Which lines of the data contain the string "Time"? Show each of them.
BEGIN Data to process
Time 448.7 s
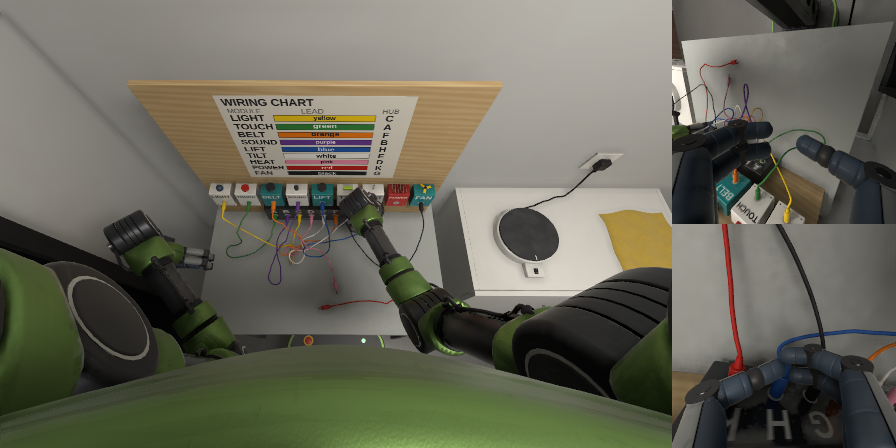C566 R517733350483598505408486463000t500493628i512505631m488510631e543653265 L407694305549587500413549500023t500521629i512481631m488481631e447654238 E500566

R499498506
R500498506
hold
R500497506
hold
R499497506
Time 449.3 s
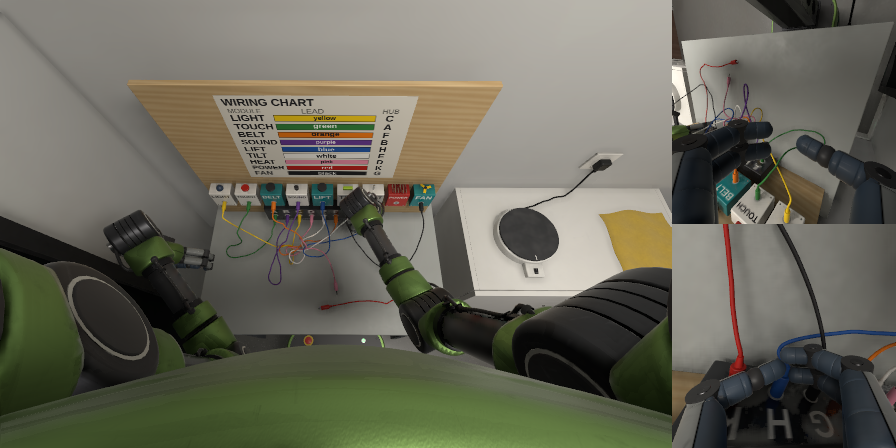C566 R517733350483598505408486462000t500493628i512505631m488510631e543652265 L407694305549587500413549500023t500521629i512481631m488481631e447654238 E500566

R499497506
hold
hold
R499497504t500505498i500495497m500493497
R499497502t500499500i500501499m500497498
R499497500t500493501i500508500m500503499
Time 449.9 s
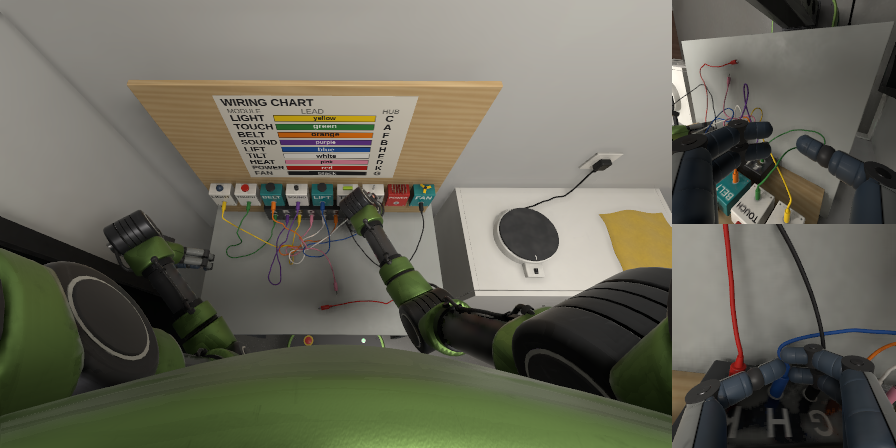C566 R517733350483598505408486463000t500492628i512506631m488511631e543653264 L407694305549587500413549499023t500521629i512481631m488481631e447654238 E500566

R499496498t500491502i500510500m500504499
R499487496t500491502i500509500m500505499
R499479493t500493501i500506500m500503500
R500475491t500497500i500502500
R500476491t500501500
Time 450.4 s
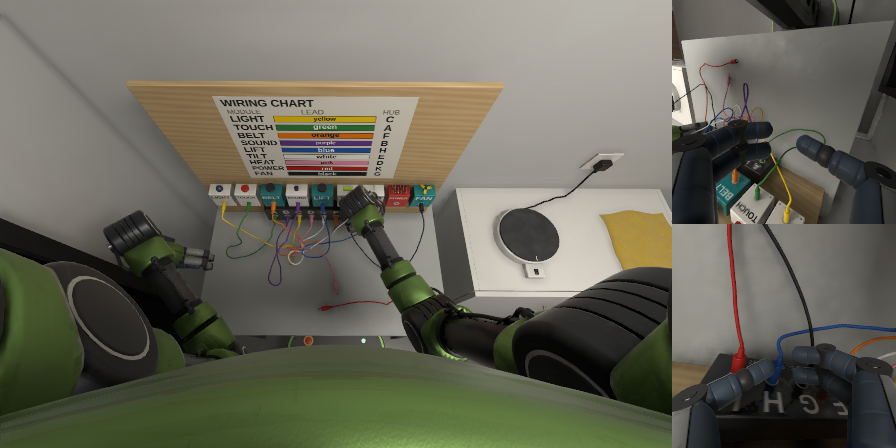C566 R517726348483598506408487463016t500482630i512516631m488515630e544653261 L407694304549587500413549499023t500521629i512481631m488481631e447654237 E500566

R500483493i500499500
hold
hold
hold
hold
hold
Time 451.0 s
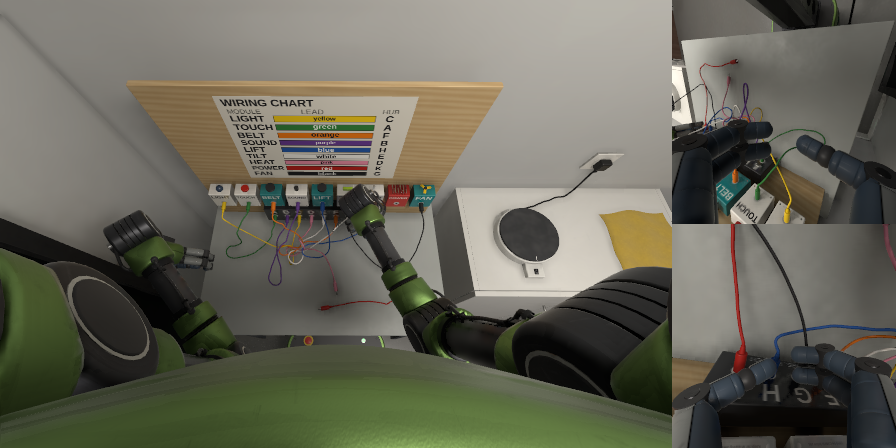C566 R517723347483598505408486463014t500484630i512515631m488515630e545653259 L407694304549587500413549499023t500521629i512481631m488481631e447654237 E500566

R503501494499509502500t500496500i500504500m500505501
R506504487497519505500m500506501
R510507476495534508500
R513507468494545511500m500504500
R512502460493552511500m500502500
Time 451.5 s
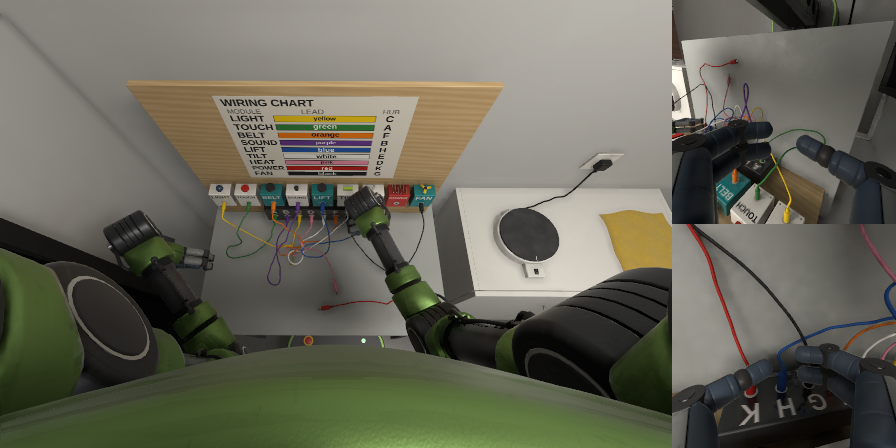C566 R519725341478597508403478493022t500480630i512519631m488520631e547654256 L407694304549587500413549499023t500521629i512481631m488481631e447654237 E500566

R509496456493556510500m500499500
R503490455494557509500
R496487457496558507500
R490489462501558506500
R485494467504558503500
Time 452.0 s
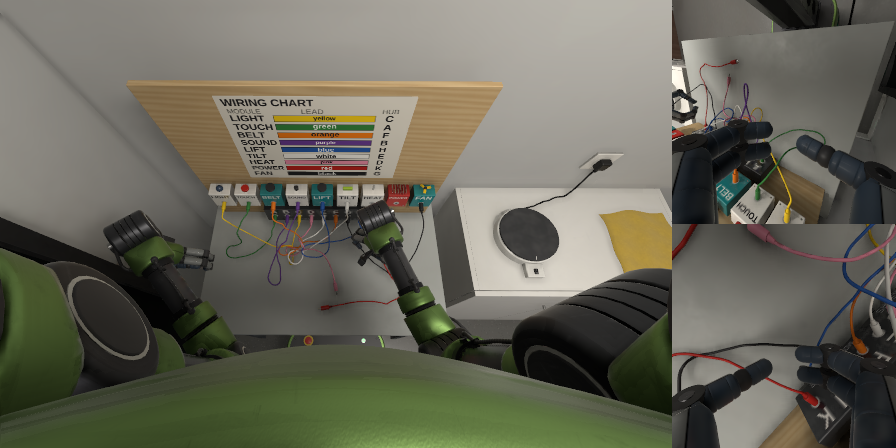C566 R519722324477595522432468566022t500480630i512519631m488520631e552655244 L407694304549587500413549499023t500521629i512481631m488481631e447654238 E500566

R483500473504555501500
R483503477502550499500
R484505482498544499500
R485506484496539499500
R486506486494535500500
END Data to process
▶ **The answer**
Time 448.7 s
Time 449.3 s
Time 449.9 s
Time 450.4 s
Time 451.0 s
Time 451.5 s
Time 452.0 s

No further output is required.